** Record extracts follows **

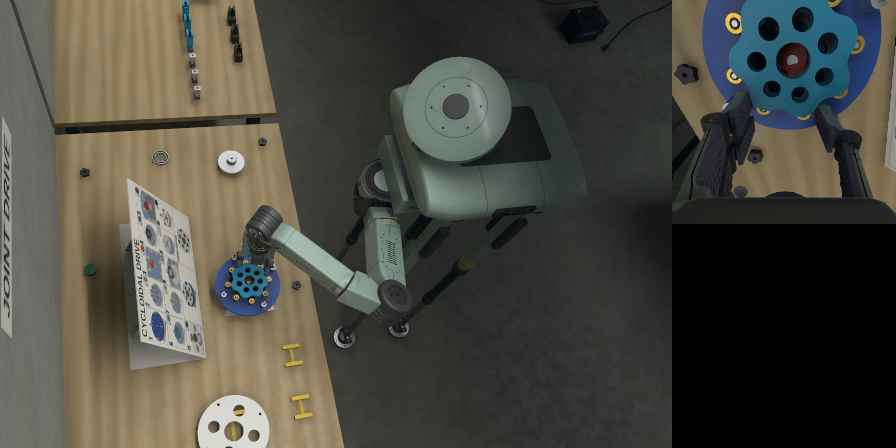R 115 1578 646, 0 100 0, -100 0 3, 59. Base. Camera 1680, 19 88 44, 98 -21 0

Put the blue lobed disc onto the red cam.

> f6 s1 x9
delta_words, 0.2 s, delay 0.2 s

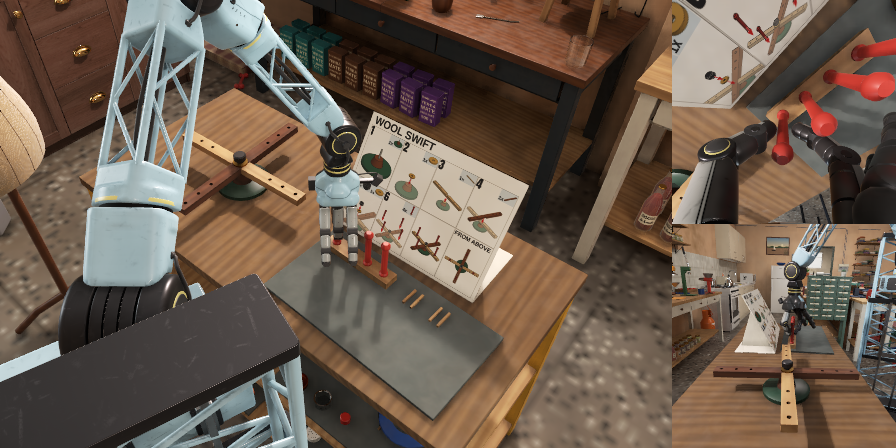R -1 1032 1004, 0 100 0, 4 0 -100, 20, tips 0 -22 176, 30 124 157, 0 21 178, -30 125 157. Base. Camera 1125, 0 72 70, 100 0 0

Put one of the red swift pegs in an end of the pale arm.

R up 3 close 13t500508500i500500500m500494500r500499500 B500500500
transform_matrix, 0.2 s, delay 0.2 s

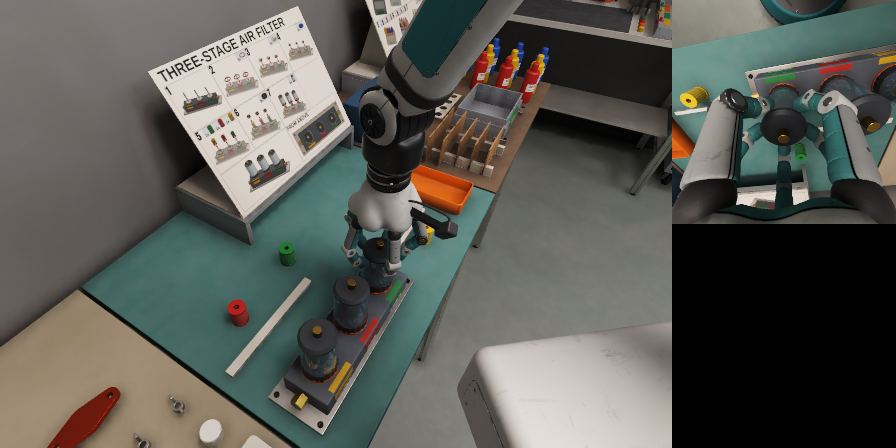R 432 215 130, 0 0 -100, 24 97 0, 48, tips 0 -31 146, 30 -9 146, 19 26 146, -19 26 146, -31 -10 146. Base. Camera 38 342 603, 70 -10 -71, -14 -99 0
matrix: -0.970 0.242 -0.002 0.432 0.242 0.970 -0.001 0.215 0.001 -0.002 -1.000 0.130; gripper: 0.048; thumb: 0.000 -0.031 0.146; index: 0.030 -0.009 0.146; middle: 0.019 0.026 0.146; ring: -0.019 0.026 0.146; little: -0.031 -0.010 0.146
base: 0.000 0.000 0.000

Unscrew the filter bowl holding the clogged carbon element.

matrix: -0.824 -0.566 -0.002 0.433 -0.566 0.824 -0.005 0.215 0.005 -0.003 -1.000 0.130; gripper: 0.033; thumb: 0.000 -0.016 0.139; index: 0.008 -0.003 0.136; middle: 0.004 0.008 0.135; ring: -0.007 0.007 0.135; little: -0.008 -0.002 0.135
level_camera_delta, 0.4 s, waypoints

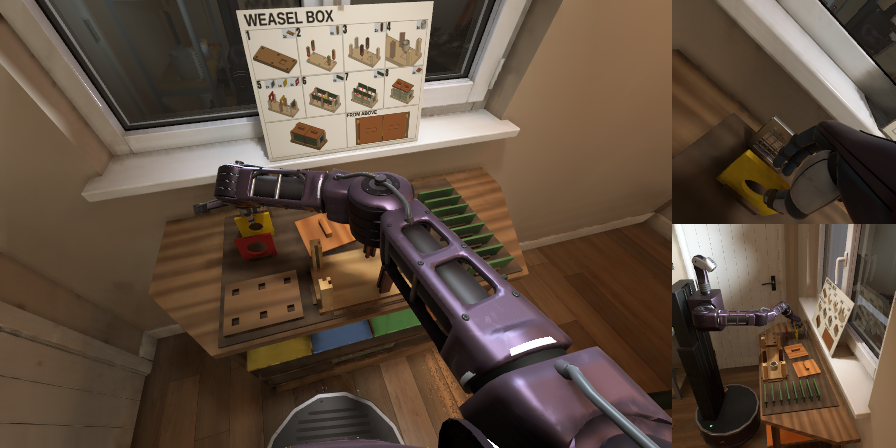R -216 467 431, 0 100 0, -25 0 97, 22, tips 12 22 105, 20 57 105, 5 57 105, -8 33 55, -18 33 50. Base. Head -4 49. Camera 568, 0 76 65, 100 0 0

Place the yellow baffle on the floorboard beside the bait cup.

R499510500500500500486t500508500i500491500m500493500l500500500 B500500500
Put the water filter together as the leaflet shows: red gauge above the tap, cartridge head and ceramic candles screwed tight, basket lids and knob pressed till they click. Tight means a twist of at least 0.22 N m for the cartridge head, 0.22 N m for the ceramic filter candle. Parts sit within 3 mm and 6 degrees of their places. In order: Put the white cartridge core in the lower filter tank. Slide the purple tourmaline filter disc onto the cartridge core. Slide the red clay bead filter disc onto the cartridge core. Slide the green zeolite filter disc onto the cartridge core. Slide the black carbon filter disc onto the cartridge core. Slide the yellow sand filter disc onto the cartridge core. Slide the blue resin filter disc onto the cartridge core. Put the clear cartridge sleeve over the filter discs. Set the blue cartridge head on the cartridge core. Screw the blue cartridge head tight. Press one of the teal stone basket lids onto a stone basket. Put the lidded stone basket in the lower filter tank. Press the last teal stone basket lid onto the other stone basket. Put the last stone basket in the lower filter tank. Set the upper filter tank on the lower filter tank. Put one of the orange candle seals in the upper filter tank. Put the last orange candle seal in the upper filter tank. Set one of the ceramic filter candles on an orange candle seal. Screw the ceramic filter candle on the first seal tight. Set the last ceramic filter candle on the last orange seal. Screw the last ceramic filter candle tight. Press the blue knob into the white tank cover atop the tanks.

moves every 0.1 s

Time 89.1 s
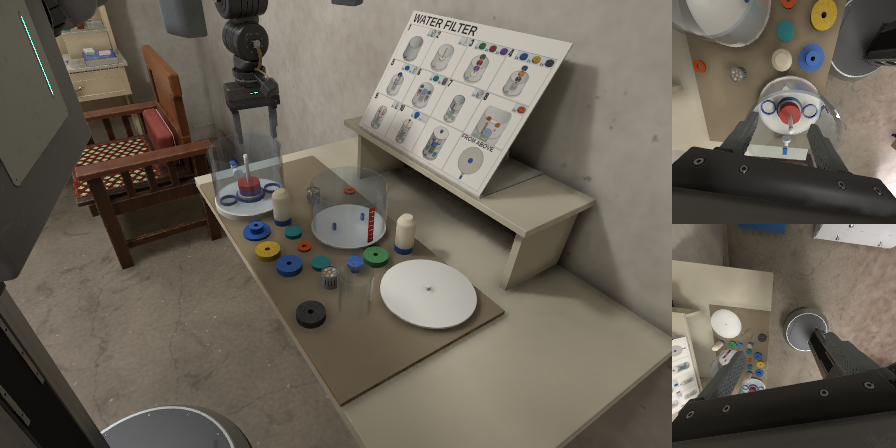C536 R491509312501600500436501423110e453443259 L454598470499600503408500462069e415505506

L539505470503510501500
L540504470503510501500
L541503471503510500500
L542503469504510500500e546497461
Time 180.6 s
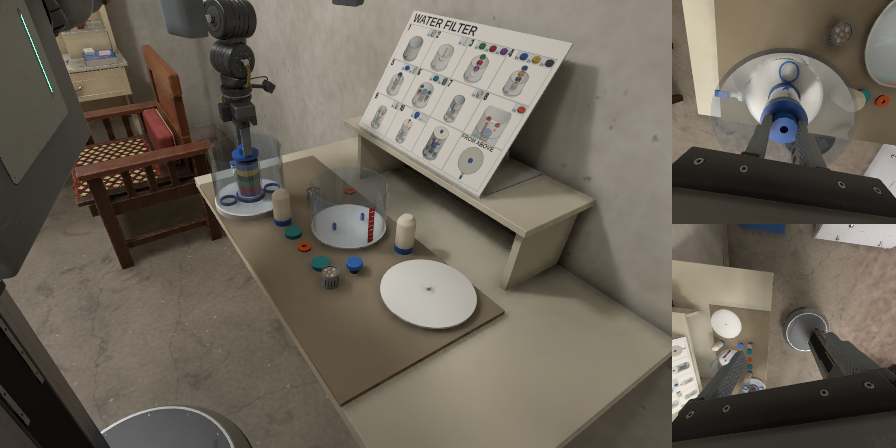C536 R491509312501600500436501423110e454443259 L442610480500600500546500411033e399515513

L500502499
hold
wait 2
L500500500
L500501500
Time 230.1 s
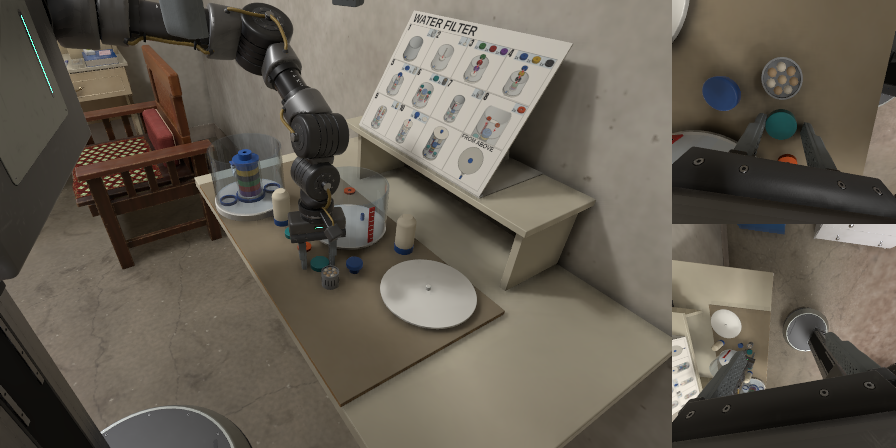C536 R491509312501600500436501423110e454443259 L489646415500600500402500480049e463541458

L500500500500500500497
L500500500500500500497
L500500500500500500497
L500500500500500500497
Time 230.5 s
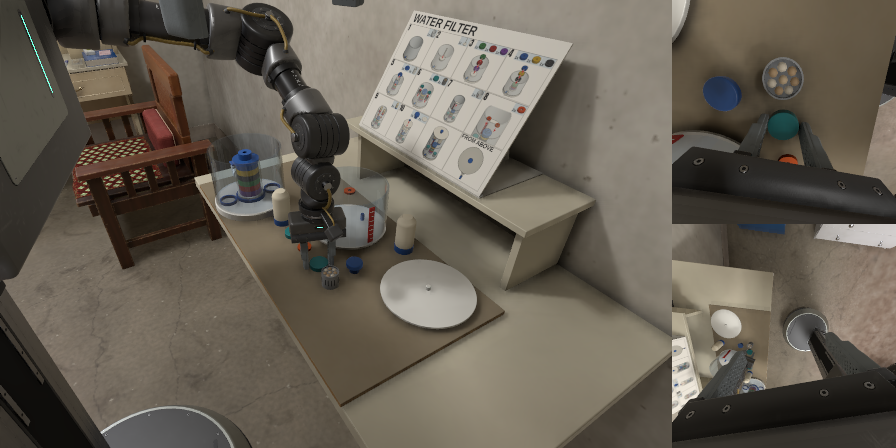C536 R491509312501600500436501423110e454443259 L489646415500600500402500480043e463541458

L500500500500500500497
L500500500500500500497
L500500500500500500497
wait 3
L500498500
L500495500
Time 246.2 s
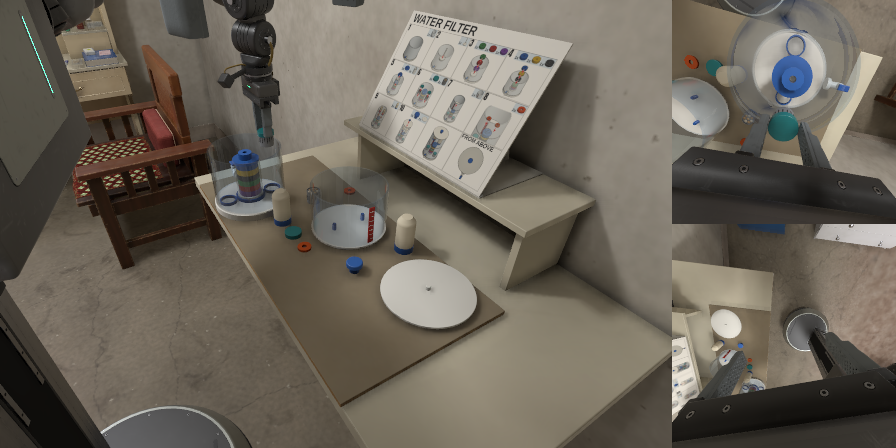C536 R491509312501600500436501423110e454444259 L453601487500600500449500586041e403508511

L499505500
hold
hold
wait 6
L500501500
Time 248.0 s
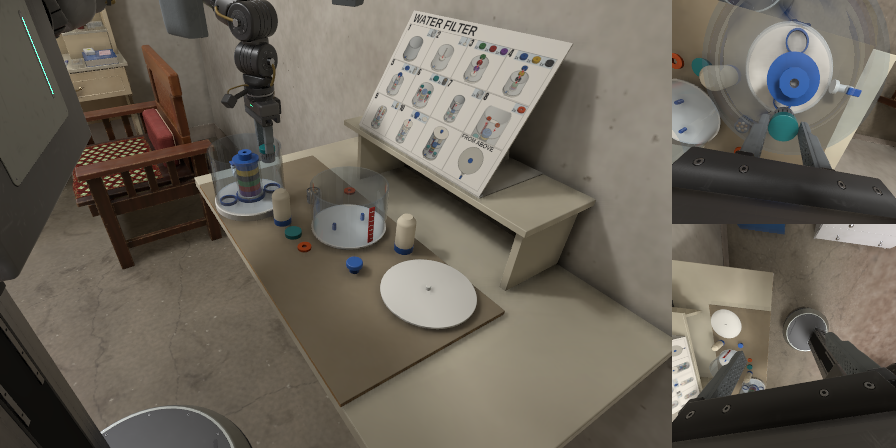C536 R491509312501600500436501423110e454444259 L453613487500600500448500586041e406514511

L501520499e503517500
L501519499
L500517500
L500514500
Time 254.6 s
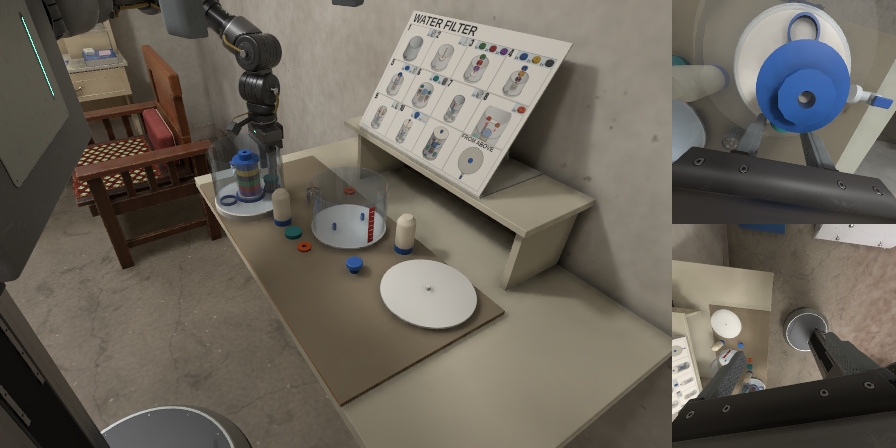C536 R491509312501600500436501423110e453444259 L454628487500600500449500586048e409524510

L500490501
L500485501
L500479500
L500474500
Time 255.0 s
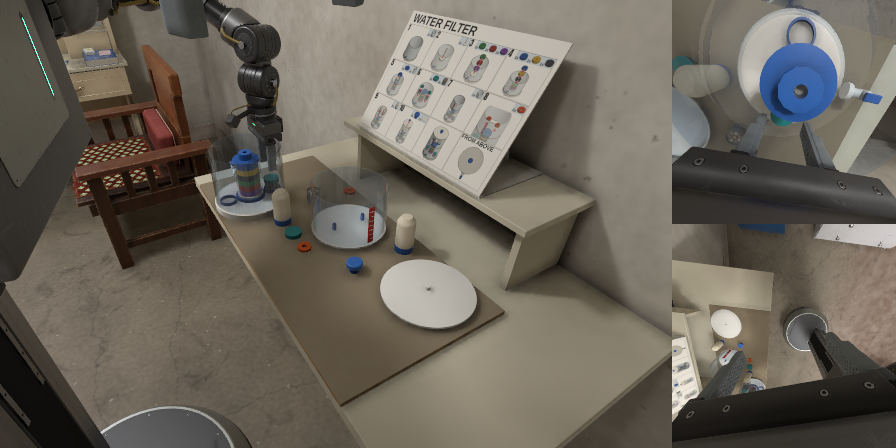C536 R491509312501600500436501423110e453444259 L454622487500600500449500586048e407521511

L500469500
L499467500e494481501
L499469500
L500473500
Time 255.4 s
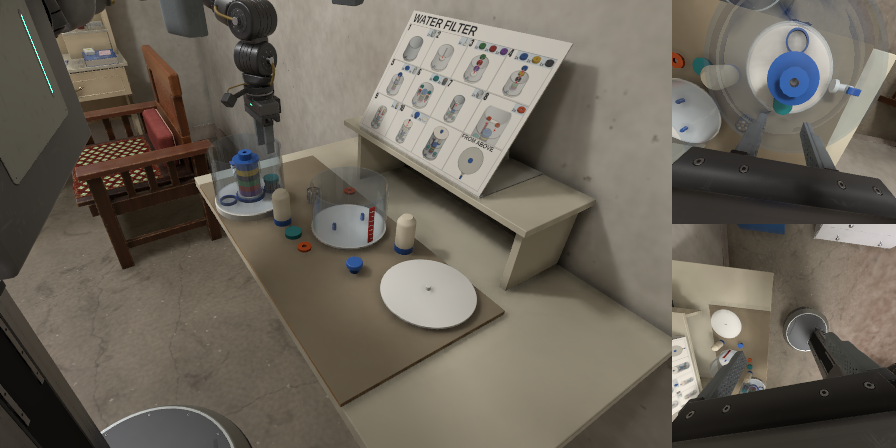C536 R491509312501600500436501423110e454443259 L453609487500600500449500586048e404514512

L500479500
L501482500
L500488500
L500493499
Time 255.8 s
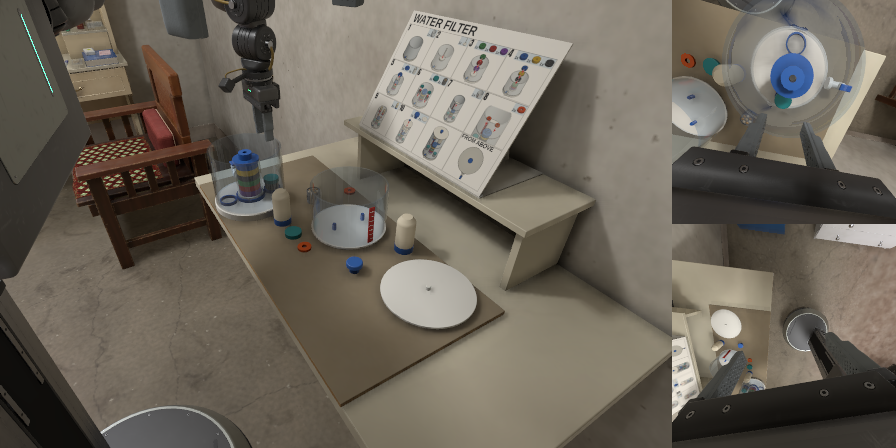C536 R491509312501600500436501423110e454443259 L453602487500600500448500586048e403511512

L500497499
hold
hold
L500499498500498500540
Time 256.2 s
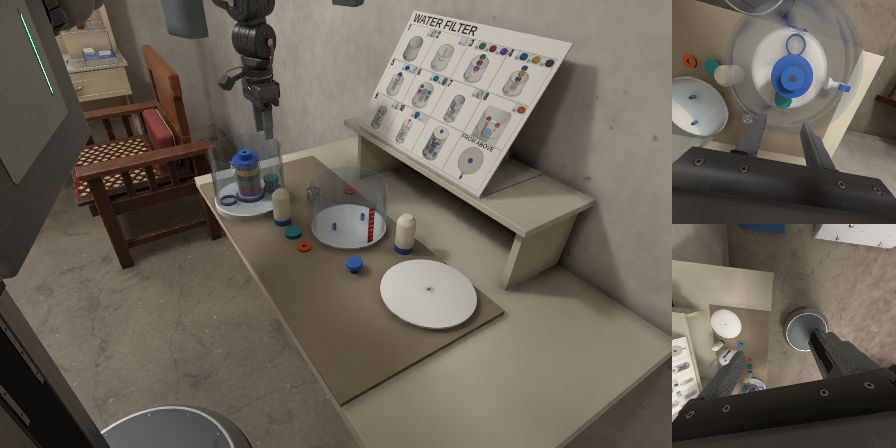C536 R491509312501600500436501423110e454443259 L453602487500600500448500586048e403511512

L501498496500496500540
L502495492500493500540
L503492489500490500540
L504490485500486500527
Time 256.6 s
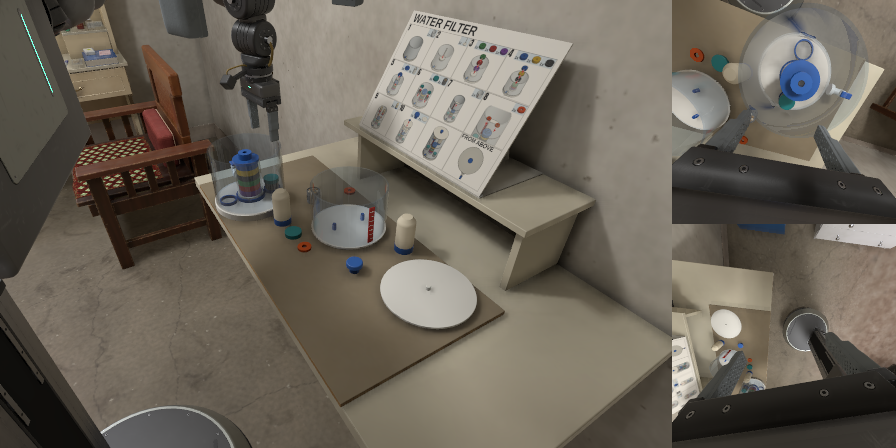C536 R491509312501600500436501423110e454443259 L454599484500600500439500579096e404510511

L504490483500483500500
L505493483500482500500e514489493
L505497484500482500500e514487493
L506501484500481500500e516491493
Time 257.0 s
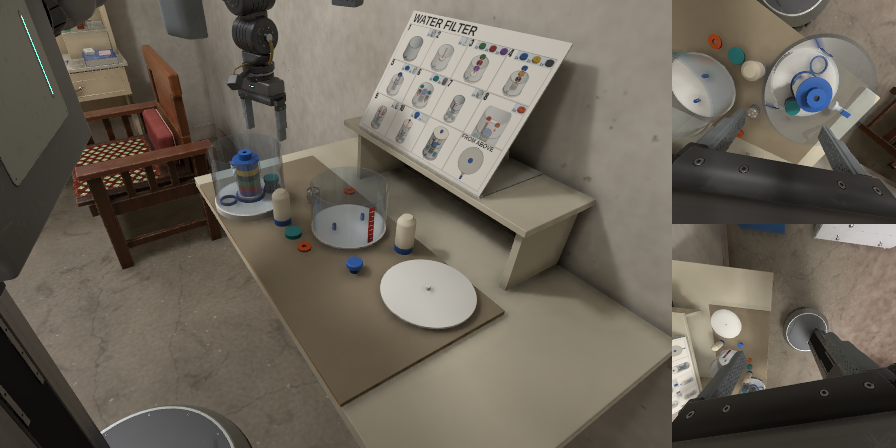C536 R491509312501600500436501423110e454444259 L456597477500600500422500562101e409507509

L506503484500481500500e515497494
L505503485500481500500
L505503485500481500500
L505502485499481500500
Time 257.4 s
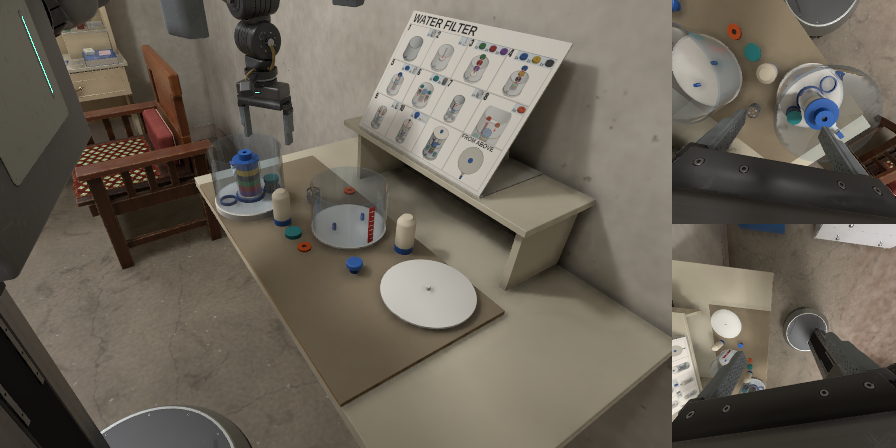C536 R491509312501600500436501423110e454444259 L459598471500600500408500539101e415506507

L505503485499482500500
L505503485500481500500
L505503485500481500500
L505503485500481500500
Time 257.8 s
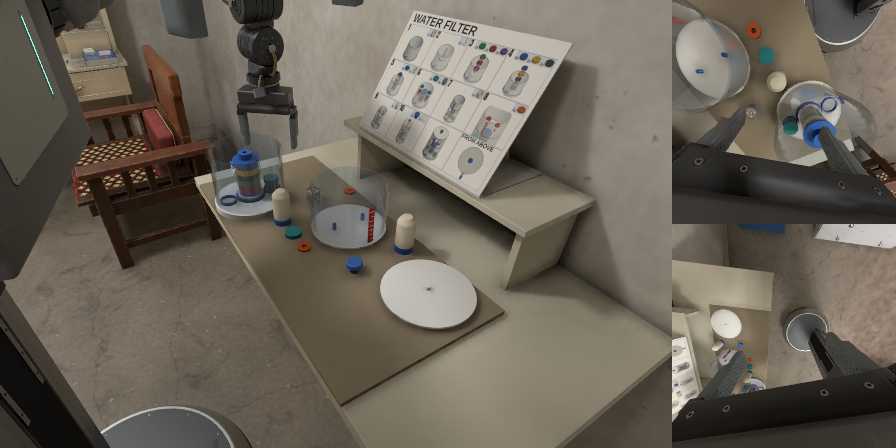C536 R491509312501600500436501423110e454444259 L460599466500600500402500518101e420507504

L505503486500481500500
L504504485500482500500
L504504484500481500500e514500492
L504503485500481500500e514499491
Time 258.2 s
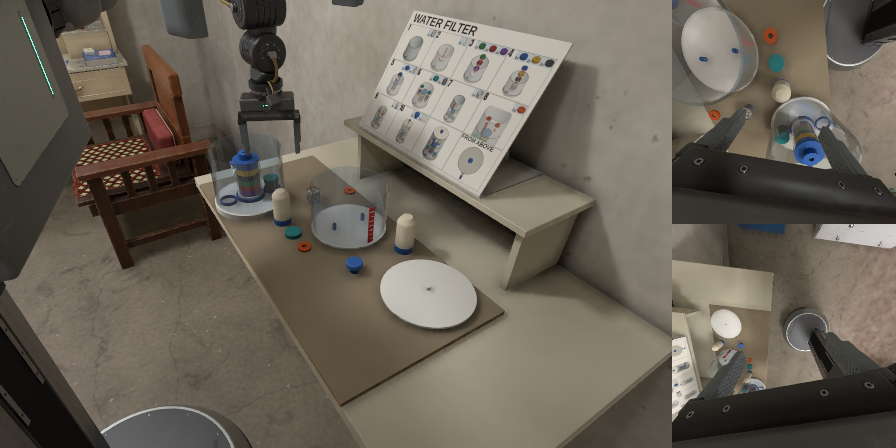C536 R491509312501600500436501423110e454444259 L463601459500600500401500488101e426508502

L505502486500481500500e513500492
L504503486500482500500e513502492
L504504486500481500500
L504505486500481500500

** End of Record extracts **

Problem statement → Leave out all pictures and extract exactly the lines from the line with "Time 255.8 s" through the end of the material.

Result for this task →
Time 255.8 s
C536 R491509312501600500436501423110e454443259 L453602487500600500448500586048e403511512

L500497499
hold
hold
L500499498500498500540
Time 256.2 s
C536 R491509312501600500436501423110e454443259 L453602487500600500448500586048e403511512

L501498496500496500540
L502495492500493500540
L503492489500490500540
L504490485500486500527
Time 256.6 s
C536 R491509312501600500436501423110e454443259 L454599484500600500439500579096e404510511

L504490483500483500500
L505493483500482500500e514489493
L505497484500482500500e514487493
L506501484500481500500e516491493
Time 257.0 s
C536 R491509312501600500436501423110e454444259 L456597477500600500422500562101e409507509

L506503484500481500500e515497494
L505503485500481500500
L505503485500481500500
L505502485499481500500
Time 257.4 s
C536 R491509312501600500436501423110e454444259 L459598471500600500408500539101e415506507

L505503485499482500500
L505503485500481500500
L505503485500481500500
L505503485500481500500
Time 257.8 s
C536 R491509312501600500436501423110e454444259 L460599466500600500402500518101e420507504

L505503486500481500500
L504504485500482500500
L504504484500481500500e514500492
L504503485500481500500e514499491
Time 258.2 s
C536 R491509312501600500436501423110e454444259 L463601459500600500401500488101e426508502

L505502486500481500500e513500492
L504503486500482500500e513502492
L504504486500481500500
L504505486500481500500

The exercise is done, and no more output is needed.